Hawthorn
Latin name: Crataegus douglasii, C. columbiana, C. monogyna
Family: Rosaceae
Botany: The NW native hawthorns, Crataegus douglasii and C. columbiana, are both shrubs, C. douglasii being taller than the C. Columbiana.
The common hawthorn, C. monogyna is predominant in urban street plantings and is more tree like, with leaves being deeply lobed (like an oak leaf) with showy white, creamy flowers.
Medicine: Hawthorn is well known as a heart tonic and as a calming nervine. Hawthorn is an extremely safe and gentle medicine, with very little known side effects; the only ones of note are nausea and headache. There are no known drug interactions. In studies, has shown efficacy in alleviating symptoms in folks with early stages of congestive heart failure.
Michael Moore describes it as a slow and gentle medicine, as a mild coronary arterial vasodilator, increasing the blood supply to the heart muscles and lessening the potential for spasms, angina and shortness of breath in older people. Combined with passionflower, Moore says it can gradually lower diastolic blood pressure and quiet the pulse, especially in those with hypertension whose rapid pulse can remain into the evening.
Less well known are the indigenous/first nation uses of this plant for diarrhea and mouth sores.
In traditional Chinese medicine, hawthorn is classified as a digestive herb, especially assisting in digesting meat and stimulating a failed appetite, perfect for the wintertime sluggishness.

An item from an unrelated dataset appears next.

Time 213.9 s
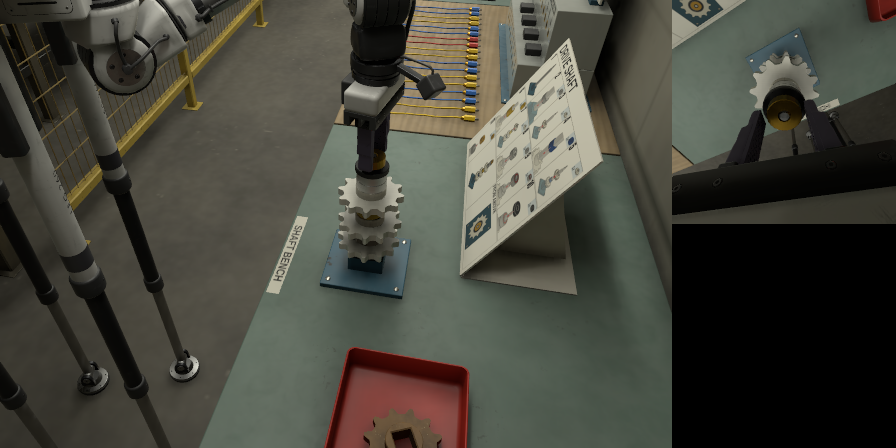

As this is a slow medicine, the benefits are reaped with time, a few weeks to a month of taking this, however the benefits are maintained and not temporary.
Harvest: Collect flowers and leaves in the spring for a fresh tincture, or dry and store in glass jar or zip lock bag. Flowers should be pink or white and foul-smelling, not brown or red. The leaves should be bright green.

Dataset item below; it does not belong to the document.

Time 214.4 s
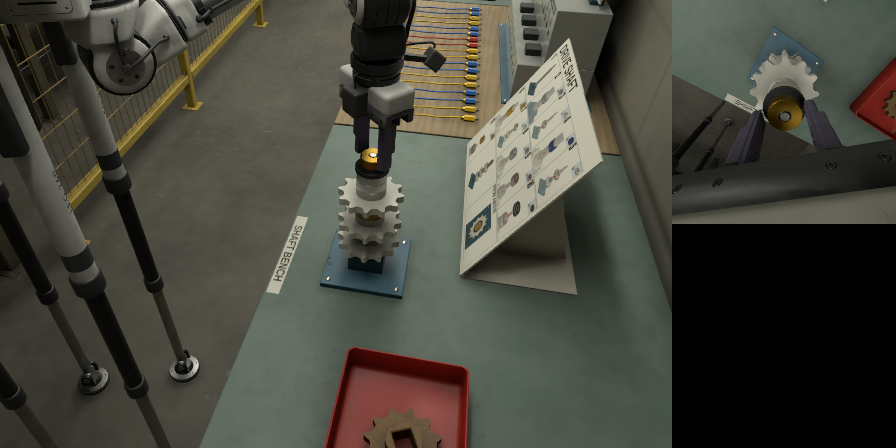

Collect berries before the frost, otherwise they get squishy. Good quality fruit should be red to dark purple and almost black, especially the C. douglasii. They can be tinctured fresh, or dried for tea, syrup, or used in the miel recipe below. Once dry, the berries keep longer, but they are less potent than the flowering branches. Michael Moore suggests taking the combined fresh berry and flower tincture together.